I got it, 0-fs is not meant to be fast, but this slow would still be a big problem for a computer which only have one container running... I tried to deploy a flist with a data container mounted at /data and ran again fio, results were strictly identical. I'm pretty sure the issue is kernel related.

Could you have a look please ? I cannot start hosting productions workload with such terrible IO performance...

@archit3kt
Copy link
Author

New tests made on zos v3.0.1-rc3, better but still way below I should get :

Tests are done on a rootfs of Ubuntu zMachine :

Random read 4k blocks : 790 Mb/s 200 000 IOPS
Random write 4k blocks : 116 Mb/s 30 000 IOPS
Sequential read 2MB blocks : 1850 Mb/s 900 IOPS
Sequential write 2MB blocks : 900 Mb/s 450 IOPS

Note performance regression on sequential write...

Tests on disks added to the zMachine and mounted on /data :

Random read 4k blocks : 630 Mb/s 160 000 IOPS
Random write 4k blocks : 190 Mb/s 50 000 IOPS
Sequential read 2MB blocks : 1200 Mb/s 600 IOPS
Sequential write 2MB blocks : 290 Mb/s 140 IOPS

It doesn't make sense ! If added disk should get the native NVME SSD performance, there is clearly a problem somewhere ! Could someone please explain how the storage framework on zos v3 works ?

@xmonader
Copy link
Collaborator

xmonader commented Nov 7, 2021

@maxux please take a look at it

@xmonader xmonader added this to To do in 3.0 via automation Nov 7, 2021
@xmonader xmonader added this to the next milestone Nov 7, 2021
@xmonader xmonader added the type_bug Something isn't working label Nov 7, 2021
@muhamadazmy
Copy link
Member

I tried to deploy a flist with a data container mounted at /data and ran again fio, results were strictly identical. I'm pretty sure the issue is kernel related.

Just to be clear about this part, what you mean is that you mounted a volume under the container /data then ran the fio tests on this location /data ?

@muhamadazmy
Copy link
Member

For V3 all container workloads are virtualized, it means all IO is actually going through virtio driver. This explain the drop in performance.

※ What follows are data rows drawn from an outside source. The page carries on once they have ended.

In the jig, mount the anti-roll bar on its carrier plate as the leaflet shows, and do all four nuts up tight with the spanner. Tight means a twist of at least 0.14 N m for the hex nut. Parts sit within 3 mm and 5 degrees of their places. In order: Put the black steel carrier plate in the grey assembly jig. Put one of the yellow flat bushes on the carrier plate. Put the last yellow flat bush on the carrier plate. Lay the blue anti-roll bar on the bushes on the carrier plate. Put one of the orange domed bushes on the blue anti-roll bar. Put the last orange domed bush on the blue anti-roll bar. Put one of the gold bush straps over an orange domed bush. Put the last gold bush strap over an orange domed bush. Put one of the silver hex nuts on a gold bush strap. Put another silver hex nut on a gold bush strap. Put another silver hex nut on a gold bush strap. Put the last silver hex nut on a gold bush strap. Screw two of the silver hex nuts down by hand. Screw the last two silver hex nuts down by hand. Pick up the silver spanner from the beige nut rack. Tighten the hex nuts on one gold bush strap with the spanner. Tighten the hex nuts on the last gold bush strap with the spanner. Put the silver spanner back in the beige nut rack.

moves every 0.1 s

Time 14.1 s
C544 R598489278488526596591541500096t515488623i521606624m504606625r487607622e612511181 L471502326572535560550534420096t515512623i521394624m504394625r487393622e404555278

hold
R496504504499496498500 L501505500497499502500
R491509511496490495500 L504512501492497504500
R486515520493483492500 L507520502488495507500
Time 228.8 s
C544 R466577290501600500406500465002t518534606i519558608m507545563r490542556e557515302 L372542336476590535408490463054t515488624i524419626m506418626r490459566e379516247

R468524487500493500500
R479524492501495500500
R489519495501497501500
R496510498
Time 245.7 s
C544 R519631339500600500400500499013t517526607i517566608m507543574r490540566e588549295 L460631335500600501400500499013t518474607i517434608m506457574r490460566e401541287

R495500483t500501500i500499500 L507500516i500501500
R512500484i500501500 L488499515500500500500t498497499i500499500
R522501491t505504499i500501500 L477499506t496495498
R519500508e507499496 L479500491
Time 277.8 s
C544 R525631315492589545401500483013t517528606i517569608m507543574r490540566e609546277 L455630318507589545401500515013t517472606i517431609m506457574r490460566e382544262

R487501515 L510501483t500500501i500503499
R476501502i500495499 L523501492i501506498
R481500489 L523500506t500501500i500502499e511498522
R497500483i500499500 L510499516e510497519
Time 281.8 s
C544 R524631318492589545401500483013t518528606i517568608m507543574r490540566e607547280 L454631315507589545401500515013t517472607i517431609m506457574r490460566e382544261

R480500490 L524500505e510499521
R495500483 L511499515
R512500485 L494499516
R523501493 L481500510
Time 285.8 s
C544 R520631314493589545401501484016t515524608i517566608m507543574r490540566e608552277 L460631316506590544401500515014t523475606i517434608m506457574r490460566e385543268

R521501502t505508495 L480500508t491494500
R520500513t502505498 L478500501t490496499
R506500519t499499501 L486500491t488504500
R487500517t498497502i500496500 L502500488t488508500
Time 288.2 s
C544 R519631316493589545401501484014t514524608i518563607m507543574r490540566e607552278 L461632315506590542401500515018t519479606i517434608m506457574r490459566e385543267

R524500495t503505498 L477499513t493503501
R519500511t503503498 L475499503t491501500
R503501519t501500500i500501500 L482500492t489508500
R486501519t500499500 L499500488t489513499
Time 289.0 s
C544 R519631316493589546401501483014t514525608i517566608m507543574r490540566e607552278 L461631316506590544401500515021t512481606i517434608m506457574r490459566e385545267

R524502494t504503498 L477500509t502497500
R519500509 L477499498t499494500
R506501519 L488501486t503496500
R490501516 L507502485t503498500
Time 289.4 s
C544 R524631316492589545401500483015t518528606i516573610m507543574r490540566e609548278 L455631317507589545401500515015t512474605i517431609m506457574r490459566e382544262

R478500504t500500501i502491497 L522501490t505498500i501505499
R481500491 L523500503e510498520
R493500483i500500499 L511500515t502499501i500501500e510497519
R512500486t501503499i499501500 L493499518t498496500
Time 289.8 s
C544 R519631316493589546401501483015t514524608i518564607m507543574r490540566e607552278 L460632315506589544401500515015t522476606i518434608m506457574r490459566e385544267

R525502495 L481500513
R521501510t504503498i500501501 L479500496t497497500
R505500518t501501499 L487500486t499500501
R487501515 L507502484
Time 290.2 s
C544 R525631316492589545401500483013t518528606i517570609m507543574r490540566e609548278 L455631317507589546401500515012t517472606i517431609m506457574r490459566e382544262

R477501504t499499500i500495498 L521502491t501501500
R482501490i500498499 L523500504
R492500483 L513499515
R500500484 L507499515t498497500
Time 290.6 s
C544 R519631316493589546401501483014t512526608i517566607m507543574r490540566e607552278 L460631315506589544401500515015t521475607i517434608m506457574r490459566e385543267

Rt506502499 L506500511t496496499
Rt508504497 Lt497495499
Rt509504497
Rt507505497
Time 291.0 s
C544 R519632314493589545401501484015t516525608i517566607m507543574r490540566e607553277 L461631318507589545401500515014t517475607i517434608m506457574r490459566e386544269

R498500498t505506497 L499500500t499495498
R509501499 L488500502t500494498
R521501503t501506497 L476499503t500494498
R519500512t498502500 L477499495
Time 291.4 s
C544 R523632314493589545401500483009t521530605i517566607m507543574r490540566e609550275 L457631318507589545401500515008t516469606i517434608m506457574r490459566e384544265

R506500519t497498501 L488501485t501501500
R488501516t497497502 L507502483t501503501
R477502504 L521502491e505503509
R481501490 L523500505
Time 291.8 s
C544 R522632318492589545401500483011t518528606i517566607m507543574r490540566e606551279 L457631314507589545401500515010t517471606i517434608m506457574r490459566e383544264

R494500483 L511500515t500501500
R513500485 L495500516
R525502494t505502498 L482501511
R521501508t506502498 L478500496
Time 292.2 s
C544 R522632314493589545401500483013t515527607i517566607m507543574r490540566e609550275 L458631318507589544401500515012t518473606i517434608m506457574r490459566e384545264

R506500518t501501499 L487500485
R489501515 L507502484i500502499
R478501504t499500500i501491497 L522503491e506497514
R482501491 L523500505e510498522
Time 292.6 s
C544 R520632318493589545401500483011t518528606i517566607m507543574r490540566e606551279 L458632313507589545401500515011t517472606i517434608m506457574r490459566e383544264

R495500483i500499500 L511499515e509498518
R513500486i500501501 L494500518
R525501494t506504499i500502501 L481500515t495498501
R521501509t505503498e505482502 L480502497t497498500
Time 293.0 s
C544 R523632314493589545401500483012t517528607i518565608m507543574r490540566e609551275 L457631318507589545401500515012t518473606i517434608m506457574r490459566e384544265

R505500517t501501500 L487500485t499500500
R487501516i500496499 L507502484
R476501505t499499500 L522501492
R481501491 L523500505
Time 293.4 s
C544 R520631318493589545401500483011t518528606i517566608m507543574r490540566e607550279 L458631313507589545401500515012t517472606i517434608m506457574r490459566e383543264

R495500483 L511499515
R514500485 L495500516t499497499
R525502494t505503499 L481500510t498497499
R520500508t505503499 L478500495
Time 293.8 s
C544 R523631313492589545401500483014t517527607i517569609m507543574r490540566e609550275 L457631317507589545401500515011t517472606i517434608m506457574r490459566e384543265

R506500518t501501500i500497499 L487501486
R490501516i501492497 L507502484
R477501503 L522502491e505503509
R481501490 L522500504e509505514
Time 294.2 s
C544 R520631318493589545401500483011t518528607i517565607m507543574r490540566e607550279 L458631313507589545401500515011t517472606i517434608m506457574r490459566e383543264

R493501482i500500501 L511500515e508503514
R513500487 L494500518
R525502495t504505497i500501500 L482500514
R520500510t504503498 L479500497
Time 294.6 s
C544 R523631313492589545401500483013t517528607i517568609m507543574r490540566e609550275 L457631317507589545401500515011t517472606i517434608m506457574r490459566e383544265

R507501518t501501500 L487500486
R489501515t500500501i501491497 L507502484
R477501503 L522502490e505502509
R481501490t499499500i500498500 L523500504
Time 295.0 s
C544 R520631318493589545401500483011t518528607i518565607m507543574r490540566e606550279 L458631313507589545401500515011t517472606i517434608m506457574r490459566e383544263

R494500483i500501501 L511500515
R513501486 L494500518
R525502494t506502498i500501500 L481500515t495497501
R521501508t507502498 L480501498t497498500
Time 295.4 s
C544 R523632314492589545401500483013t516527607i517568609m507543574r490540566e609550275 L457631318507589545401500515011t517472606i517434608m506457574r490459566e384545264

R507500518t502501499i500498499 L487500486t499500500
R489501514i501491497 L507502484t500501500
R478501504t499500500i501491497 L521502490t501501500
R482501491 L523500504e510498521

What happen behind the scene for V3:

  • When creating a zmount (or a disk) a raw disk file is allocated on SSD (the disk is formatted as btrfs)
  • The disk is then attached to cloud-hypervisor process as raw disk.
  • The disk is auto-mounted on the configured location in your deplolyment

So IO operations go through this,

  • In the VM (the cloud-hypervisor process) the operation is dealt with with the btrfs module in the VM kernel
  • The disk IO operation then go through the VirtIO driver to the host machine (ZOS)
  • The write operation is then handled again by the btrfs driver on the host
  • Then at the end written to physical disk

Of course there is a lot of room for improvement, for example use of logical volumes on host so write operation on host are directly sent to physical disk not to another btrfs layer

@archit3kt
Copy link
Author

Just to be clear about this part, what you mean is that you mounted a volume under the container /data then ran the fio tests on this location /data ?

Yes, you got it

Of course there is a lot of room for improvement, for example use of logical volumes on host so write operation on host are directly sent to physical disk not to another btrfs layer

Thanks for the explanation. Indeed the architectural choice you made is not the best for IO performance ! It would be great to allow logical volume creation and mount inside the VMs (at least for power users who'd like to get all the performance from their hardware). I would be glad to be a tester for this use case !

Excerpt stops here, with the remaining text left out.